To be fair, the traditional models have a sketchy history of usefulness. Some of them appear to be accurate and useful for a time and then they become less so. The fact that they do seem to work some of the time points to the possibility that they may actually capture, in a simpler fashion, some truth that a network model cannot. A possibility that should not be overlooked is that perhaps a network based model could be used to determine which conventional macro theory is most appropriate. It is possible that the insight of the internal workings of the economy can point us to a more accurate way of aggregating data for a particular macro theory.
If this is the case, macro economics would be split between models based on aggregate data and models dealing with the internal working of the macro economy. Instead of replacing conventional macro theories, network based approaches would serve as the bridge between micro and macro theorists. Closing the chasm between these fields could result in a much more comprehensive understanding of the macro economy.

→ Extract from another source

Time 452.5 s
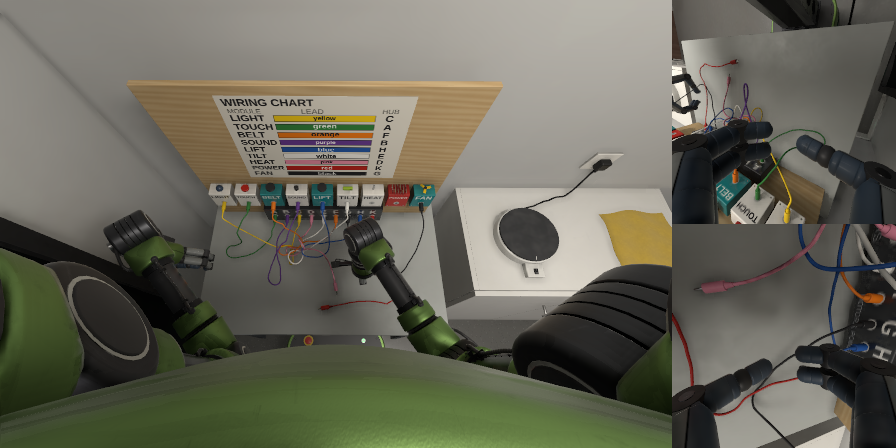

A scale free based view of the macro economy is a potentially useful way of organizing thoughts while trying to wrap one’s mind around such a complicated topic. It has the potential for answering many questions that are left behind by traditional models while at the same time opening up new avenues of research. The potential for a micro and macro economic synthesis is an exciting one, and if it comes to pass will certainly be a defining moment in economic history. Emergent macro theories are in their infancy right now, but the potential for new understanding is enormous. With any luck that potential will be realized.
Barabasi and Albert. Emergence of Scaling in Random Networks. Science October 1999: 509-512.
Motter, Adilson. Cascade Control and Defense in Complex Networks. Physical Review Letters August 27, 2004: letter 93.
Snowdon, Brian, Howard Vane, and Peter Wynarczyk. 1995. A Modern Guide to Macroeconomics, an Introduction to Competing Schools of Thought.